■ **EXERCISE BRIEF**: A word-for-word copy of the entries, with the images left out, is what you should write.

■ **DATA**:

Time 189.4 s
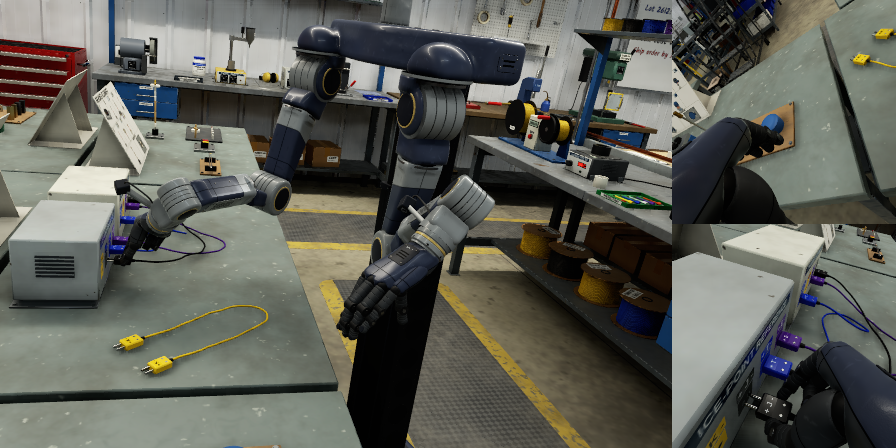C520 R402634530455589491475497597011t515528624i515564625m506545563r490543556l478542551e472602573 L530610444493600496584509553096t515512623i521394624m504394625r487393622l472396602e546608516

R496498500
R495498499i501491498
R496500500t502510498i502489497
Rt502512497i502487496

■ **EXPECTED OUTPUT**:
Time 189.4 s
C520 R402634530455589491475497597011t515528624i515564625m506545563r490543556l478542551e472602573 L530610444493600496584509553096t515512623i521394624m504394625r487393622l472396602e546608516

R496498500
R495498499i501491498
R496500500t502510498i502489497
Rt502512497i502487496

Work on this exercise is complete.